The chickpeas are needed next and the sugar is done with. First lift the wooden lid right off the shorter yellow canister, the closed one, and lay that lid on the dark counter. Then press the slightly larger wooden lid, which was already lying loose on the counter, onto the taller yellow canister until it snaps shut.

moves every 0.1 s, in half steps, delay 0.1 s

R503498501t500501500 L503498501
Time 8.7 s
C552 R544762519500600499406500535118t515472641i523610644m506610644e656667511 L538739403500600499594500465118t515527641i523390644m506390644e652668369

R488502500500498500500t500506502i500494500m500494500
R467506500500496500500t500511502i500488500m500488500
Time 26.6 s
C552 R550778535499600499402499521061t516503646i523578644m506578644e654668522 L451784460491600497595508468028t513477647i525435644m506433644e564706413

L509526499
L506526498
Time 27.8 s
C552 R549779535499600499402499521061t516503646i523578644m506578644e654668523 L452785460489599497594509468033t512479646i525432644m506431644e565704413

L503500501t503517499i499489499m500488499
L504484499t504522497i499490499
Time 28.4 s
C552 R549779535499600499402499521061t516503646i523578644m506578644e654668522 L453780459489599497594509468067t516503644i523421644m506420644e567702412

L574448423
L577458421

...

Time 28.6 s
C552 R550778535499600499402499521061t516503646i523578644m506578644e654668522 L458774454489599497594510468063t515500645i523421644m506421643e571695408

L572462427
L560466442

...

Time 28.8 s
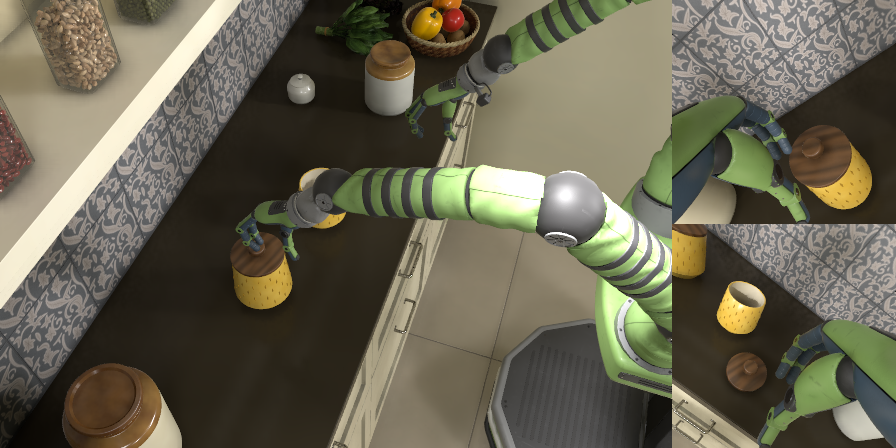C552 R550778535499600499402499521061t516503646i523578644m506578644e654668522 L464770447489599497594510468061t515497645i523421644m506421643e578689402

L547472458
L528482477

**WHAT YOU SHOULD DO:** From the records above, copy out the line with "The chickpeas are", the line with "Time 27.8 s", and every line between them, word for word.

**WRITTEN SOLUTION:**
The chickpeas are needed next and the sugar is done with. First lift the wooden lid right off the shorter yellow canister, the closed one, and lay that lid on the dark counter. Then press the slightly larger wooden lid, which was already lying loose on the counter, onto the taller yellow canister until it snaps shut.

moves every 0.1 s, in half steps, delay 0.1 s

R503498501t500501500 L503498501
Time 8.7 s
C552 R544762519500600499406500535118t515472641i523610644m506610644e656667511 L538739403500600499594500465118t515527641i523390644m506390644e652668369

R488502500500498500500t500506502i500494500m500494500
R467506500500496500500t500511502i500488500m500488500
Time 26.6 s
C552 R550778535499600499402499521061t516503646i523578644m506578644e654668522 L451784460491600497595508468028t513477647i525435644m506433644e564706413

L509526499
L506526498
Time 27.8 s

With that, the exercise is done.